AD | Featured
In today’s technologically advanced world, it can often be tempting to think most of our modern-day inventions have been created relatively recently. However, when you take a closer look through history, many of our supposedly contemporary advancements have been around for hundreds – sometimes thousands – of years.
For example, it might seem logical to think inventions requiring electricity must have only existed after the widespread adoption of electrical power. On the contrary, when you dig a little deeper, it seems crude versions of many of our modern everyday items have been around much longer. Here are just a few examples of today’s products that have their roots much deeper in the past.
Ancient battery tech
While it’s easy to consider batteries as relatively new tech, actually the first-known form of battery – named the Battery of Baghdad – dates back to around 200BC.
Discovered in 1938 near Baghdad, the battery features an iron bar surrounded by copper wire which was dipped into a clay jar filled with a liquid resembling vinegar. Researchers replicating the device found that it was capable of producing between one to two volts of electricity.
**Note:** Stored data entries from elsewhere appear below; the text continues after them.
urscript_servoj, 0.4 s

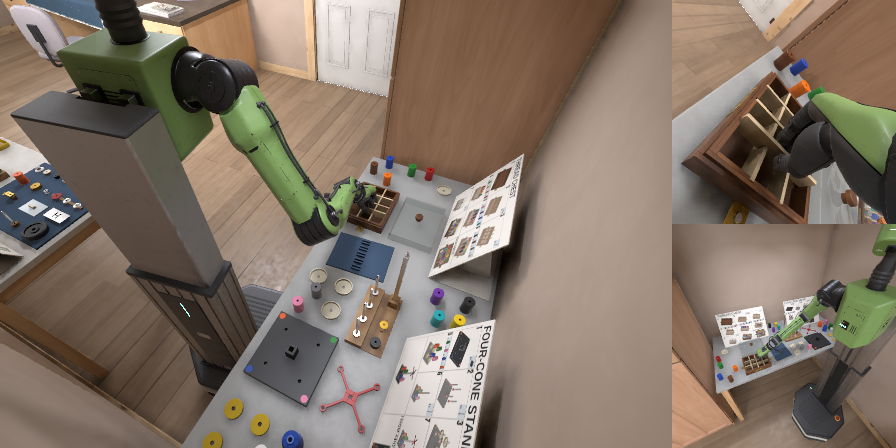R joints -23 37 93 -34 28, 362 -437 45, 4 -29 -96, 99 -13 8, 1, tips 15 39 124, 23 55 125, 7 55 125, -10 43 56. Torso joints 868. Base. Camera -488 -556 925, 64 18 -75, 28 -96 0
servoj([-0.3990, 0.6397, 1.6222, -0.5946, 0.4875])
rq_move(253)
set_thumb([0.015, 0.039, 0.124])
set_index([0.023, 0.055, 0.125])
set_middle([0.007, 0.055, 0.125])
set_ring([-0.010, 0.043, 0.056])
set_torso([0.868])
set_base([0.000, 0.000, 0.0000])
Quite why it was invented, nobody yet knows.
Batteries remain the bane of our lives today with limited capacity, and most of us enduring the daily ritual of charging our mobile devices. Nonetheless, it’s intriguing to think the tech has existed, albeit in rudimentary form, for over 2000 years.
Bean bags
Bean bags have been found to date back to around 2000BC and were commonplace in Egyptian culture. Initially used mostly for games and juggling, the first bean bags were small leather pouches commonly filled with beans or pebbles.
Bean bags also appear in ancient Chinese culture, used primarily by practitioners of Tai Chi, who would attempt to keep them in the air using various parts of the body (comparable to the modern-day game of Hacky Sack).
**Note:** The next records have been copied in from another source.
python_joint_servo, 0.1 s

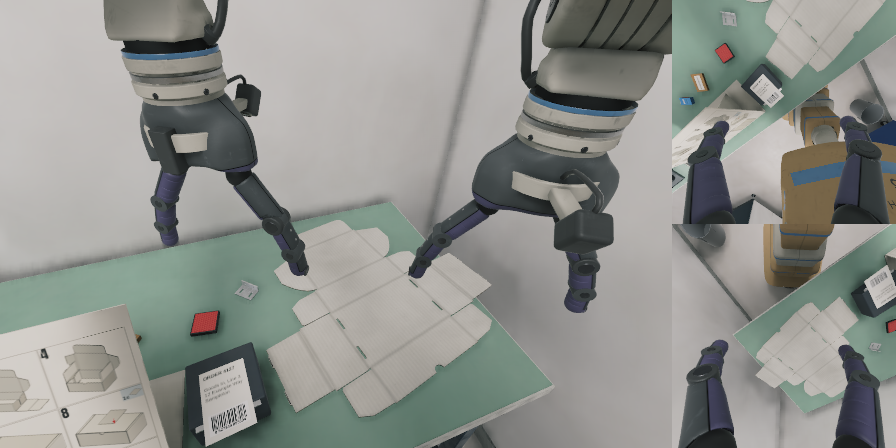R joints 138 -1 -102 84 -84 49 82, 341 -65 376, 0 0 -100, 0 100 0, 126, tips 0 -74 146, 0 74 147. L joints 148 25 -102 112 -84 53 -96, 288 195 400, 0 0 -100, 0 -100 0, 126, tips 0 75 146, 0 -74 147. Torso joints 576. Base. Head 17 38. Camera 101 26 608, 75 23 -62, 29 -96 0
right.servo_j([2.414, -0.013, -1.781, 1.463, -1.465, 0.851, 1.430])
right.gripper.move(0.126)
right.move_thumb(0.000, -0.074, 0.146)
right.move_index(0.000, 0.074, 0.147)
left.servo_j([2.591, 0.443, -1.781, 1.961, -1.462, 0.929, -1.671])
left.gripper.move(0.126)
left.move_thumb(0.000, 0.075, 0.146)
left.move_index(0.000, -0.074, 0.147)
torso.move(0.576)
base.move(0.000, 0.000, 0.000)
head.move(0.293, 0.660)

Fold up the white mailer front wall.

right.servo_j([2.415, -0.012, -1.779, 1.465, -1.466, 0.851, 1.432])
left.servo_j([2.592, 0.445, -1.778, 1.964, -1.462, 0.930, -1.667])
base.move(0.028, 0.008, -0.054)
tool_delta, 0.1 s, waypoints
However, it would take until the 1960s, and a patent filed by William Roger Dean, before their potential as an item of furniture would be realized, initially for his sea urchin chair.
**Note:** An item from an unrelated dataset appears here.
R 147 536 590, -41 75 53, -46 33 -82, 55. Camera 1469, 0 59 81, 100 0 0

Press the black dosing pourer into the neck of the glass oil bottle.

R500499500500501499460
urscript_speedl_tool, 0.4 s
Once the preserve of 70s bedrooms, bean bags are again making a renaissance with companies like Comfy Sacks producing a range of styles suitable for adults and children alike. Indeed, one example of their high-quality bean bag designs is a massive 7.5ft long – perfect for the family or individual use.
Alba Amicorum – an early precursor to Facebook
Mark Zuckerberg invented Facebook in 2004, right? Wrong. Well, actually, kind of right in the strictest sense of the computer-driven Facebook we know today. However, historians have long known of a version of the Facebook popular back as far as the 1500s in what is now the Netherlands, known as Alba Amicorum – or, translated from Latin, ‘Book of friends’.
Friends would write “posts” to another in these ancient books, taking turns before passing them on to other friends and acquaintances. Much as we see in today’s Facebook, ‘users’ would write funny stories, song lyrics or quotes from favourite authors in the books – often sharing gossip or personal insights – before handing them on.
It seems rather strange to think it today but, in truth, when you consider the Alba Amicorum there doesn’t seem that much particularly new or ground-breaking about the Facebook concept.
In summary
As humans, we’ve always taken inspiration from the past (directly or indirectly), and most items we consider modern-day or belonging to specific recent generations have their roots held firmly in the past. Doing even a little research lets you see just how much of today’s popular culture owes its existence to days long since passed.